Les quotidiens du lundi à fond sur le dénouement de la crise scolaire

La décrispation dans la crise scolaire, qui a connu la semaine dernière son apogée après que le Gouvernement a annoncé la radiation des enseignants grévistes qui ne se conforment pas aux réquisitions de rendre les notes aux élèves, suite à la médiation menée par les familles religieuses de Tivaouane (tidiane) et de Touba (mouride), est largement commentée par les quotidiens de ce lundi.

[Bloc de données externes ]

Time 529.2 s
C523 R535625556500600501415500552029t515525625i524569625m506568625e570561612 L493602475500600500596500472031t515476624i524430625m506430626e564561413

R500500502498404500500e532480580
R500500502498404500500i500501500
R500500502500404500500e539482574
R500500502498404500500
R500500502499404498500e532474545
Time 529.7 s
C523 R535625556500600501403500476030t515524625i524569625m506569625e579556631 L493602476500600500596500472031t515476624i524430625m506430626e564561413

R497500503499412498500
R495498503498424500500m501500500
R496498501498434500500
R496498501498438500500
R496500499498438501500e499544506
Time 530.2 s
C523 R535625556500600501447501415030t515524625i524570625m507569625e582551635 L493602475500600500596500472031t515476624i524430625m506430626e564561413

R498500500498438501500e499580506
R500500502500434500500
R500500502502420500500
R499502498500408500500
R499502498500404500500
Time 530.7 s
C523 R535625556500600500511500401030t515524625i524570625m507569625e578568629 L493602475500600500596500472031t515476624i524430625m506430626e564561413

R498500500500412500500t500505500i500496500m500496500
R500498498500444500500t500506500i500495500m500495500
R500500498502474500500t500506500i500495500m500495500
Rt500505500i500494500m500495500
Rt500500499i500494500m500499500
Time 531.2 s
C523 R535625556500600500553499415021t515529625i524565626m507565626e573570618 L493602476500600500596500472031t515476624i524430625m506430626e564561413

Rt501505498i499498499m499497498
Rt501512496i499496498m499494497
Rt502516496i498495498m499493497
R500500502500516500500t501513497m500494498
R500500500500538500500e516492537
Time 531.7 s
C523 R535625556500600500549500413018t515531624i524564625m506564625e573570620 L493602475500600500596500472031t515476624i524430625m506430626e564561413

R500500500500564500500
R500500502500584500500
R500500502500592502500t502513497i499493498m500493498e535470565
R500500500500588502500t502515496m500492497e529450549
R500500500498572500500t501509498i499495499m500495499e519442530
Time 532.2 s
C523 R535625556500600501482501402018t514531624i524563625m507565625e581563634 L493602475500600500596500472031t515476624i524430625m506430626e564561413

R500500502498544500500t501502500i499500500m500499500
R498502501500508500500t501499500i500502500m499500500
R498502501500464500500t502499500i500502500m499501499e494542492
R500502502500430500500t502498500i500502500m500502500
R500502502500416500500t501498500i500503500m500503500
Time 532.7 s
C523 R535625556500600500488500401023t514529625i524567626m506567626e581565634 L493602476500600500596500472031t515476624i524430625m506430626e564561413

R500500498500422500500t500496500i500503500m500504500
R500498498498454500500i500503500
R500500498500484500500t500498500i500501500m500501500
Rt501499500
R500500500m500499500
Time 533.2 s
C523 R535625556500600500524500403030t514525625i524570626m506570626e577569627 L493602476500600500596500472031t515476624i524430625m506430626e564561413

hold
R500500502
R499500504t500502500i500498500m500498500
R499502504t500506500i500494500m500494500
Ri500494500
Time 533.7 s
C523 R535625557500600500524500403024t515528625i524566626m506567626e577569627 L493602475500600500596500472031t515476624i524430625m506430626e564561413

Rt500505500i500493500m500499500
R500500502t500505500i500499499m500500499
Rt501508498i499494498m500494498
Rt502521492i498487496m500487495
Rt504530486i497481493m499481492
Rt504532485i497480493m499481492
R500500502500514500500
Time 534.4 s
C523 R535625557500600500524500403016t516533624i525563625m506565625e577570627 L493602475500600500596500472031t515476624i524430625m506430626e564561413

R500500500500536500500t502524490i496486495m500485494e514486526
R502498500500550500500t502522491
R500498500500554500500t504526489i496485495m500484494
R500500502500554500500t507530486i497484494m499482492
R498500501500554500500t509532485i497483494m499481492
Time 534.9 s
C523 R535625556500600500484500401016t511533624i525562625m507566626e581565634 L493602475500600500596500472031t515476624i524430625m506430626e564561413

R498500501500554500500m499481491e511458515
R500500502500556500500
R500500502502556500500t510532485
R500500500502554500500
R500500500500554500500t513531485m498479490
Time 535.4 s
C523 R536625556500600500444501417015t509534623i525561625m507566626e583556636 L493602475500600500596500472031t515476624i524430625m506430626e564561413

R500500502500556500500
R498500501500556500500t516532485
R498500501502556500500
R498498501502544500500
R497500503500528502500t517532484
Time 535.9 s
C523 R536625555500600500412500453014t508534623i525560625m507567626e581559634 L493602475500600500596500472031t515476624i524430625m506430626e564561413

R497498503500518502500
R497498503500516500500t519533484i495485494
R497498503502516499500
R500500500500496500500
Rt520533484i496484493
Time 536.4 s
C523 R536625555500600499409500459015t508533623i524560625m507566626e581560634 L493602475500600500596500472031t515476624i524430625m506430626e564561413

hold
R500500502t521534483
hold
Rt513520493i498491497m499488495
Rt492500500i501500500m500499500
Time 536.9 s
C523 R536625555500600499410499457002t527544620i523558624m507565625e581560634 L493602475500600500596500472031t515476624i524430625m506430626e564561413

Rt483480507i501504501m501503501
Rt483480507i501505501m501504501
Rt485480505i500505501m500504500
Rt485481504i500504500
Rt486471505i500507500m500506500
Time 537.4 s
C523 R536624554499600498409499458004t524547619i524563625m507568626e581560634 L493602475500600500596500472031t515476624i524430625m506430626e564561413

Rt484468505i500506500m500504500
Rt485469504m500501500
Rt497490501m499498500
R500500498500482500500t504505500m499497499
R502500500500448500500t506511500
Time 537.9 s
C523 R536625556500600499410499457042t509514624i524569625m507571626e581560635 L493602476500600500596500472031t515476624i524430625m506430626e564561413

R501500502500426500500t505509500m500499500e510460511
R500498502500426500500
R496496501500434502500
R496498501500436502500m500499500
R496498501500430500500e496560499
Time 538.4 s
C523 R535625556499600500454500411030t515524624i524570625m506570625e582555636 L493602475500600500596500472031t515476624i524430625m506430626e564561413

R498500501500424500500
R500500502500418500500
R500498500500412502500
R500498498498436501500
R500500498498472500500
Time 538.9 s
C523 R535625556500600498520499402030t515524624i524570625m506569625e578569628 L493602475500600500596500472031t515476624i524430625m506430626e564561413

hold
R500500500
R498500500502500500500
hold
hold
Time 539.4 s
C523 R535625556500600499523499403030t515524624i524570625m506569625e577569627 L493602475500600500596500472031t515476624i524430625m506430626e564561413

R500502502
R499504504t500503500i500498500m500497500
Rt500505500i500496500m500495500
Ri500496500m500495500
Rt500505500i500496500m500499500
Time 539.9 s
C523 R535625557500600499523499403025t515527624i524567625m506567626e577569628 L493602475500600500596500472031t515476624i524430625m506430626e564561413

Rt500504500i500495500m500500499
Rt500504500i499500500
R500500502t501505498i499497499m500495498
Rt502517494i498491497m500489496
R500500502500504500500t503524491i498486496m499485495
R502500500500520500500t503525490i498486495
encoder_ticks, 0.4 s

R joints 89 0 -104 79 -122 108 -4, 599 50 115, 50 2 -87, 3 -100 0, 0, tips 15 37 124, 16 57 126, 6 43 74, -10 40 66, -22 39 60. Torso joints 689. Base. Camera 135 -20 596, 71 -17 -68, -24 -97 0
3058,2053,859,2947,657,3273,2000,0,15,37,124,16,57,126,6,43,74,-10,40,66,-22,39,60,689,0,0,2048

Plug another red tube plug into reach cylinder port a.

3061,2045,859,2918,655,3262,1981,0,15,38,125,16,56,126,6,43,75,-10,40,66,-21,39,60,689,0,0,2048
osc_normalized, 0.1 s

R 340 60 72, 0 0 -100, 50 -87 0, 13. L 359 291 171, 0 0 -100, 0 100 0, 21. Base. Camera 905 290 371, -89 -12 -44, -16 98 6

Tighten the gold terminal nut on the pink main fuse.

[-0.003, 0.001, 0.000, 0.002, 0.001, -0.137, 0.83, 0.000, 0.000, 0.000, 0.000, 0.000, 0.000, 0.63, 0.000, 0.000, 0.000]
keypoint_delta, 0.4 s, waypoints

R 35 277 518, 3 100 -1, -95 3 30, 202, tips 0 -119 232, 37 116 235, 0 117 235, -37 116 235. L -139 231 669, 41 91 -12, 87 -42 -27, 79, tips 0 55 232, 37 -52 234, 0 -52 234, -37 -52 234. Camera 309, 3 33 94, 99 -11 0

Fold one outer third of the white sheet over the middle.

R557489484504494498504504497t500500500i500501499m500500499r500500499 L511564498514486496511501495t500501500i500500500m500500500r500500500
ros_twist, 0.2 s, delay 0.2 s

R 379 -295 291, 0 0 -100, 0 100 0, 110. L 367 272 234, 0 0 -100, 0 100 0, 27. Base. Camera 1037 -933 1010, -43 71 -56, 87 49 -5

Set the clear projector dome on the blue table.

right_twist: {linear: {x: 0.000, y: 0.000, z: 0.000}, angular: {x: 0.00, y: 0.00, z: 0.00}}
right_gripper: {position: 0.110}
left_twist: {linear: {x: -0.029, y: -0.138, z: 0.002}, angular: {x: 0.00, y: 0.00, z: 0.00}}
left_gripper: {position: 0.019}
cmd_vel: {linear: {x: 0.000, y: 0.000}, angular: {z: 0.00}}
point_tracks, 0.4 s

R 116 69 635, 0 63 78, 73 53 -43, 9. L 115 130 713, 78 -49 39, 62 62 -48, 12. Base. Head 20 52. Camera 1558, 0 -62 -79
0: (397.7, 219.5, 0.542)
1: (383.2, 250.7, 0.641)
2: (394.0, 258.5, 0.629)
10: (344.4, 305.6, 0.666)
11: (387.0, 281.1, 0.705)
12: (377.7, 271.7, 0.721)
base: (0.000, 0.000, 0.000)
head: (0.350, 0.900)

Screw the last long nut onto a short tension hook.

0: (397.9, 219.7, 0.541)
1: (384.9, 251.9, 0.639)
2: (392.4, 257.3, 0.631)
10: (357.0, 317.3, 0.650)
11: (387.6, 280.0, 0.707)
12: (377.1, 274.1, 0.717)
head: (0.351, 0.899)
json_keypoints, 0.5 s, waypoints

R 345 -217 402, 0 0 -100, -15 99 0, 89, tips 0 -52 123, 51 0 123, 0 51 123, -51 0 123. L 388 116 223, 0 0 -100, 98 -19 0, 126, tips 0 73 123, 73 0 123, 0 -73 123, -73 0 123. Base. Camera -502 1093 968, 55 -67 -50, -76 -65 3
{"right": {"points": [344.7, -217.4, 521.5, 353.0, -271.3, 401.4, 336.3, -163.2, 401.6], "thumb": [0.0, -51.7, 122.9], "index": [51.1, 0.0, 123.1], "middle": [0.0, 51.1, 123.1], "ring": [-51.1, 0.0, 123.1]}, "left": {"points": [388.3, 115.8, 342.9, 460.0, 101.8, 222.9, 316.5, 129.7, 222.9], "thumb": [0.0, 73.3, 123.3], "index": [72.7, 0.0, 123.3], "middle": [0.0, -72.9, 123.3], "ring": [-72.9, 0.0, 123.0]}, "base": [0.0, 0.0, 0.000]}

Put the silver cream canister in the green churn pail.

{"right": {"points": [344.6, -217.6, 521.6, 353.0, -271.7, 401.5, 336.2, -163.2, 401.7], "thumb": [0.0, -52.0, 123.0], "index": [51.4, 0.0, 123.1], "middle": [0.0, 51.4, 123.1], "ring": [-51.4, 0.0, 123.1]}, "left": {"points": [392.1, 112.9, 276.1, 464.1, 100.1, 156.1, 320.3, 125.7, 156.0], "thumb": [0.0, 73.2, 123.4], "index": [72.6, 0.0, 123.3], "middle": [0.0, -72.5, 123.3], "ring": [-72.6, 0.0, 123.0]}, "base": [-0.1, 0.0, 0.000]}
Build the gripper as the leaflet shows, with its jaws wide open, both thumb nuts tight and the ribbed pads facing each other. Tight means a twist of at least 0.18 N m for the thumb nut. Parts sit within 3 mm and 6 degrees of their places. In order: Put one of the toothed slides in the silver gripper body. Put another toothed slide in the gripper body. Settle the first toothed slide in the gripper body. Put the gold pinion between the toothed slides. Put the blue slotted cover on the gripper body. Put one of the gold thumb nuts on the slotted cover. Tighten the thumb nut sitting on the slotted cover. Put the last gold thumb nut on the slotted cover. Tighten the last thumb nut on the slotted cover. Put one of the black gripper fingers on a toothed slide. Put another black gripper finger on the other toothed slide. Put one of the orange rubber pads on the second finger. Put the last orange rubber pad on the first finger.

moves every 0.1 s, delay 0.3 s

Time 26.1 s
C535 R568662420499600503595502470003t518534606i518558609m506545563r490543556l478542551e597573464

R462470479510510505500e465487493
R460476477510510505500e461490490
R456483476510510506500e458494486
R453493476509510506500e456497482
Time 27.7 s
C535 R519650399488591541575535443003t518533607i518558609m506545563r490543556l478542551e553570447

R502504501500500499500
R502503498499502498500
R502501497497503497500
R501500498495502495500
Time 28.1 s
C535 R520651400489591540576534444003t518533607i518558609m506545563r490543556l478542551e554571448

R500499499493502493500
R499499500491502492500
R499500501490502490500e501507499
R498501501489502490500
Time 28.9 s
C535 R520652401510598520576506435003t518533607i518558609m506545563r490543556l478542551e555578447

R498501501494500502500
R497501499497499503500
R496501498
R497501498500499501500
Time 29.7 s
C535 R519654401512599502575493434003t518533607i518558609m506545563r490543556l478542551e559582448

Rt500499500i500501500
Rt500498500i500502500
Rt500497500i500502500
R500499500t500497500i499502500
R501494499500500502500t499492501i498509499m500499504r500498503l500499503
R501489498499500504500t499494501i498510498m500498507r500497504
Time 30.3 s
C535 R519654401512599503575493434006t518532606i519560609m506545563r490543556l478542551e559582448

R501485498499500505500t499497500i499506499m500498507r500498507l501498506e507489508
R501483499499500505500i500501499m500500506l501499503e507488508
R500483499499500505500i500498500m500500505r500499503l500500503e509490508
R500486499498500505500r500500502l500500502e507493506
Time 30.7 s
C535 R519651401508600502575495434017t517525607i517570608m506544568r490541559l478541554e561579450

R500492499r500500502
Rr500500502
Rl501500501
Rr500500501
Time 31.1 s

«Fin de la crise dans le secteur de l’éducation-Après Tivaouane, les enseignants capitulent à Touba», écrit Le Populaire.

Nos confrères expliquent que c’est vers 1 heure du matin, chez Serigne Bass Abdou Khadre (porte-parole du khalife des mourides), que Dianté et Abdoulaye Ndoye (syndicalistes), accompagnés du Médiateur de la République, Me Alioune Badara Cissé, ont mis fin à leur mouvement.

«Al Amine (porte-parole des tidianes) mène la médiation entre Gouvernement et Grand cadre des syndicats d’enseignants. En pleine séance de discussion, le porte-parole des tidianes câble Macky qui accepte de recevoir les syndicalistes», ajoute Le Populaire.

«Décrispation. Le Grand cadre et le Cusems acceptent de lever le mot d’ordre», titre Le Quotidien qui fait état de «médiation réussie de Tivaouane et Touba».

Insistant sur les menaces de radiation des enseignants, La Tribune indique que «Al Amine tempère Macky» qui promet de recevoir les grévistes.

«Situation scolaire-rétention des notes-menace de radiation : Tivaouane et Touba dans la crise scolaire», note Sud Quotidien.

Pour Walfadjri, «Serigne Abdoul Aziz Sy sauve l’école et les grévistes».

Commentant la suspension du mot d’ordre, le journal L’As souligne que «Tivaouane et Touba sauvent l’année».

Toutes choses qui font dire à L’Observateur qu’il y a eu «levée du cor de l’école à Touba».

Libération sort de l’école pour se focaliser sur la modification du Décret de répartition des services de l’Etat. «Macky arme Mahammad Dionne» avec la Dscos qui a quitté le ministère de l’Urbanisme pour la Primature, note le journal.

Dans sa rubrique «En Profondeur», EnQuête parle du «juteux business de la dialyse». «Quand les néphrologues s’enrichissent grâce aux reins. Les limites de la gratuité», note le journal.

Le Soleil s’intéresse au dessalement de l’eau de mer et informe que «l’usine de Dakar va coûter 135 milliards de f cfa».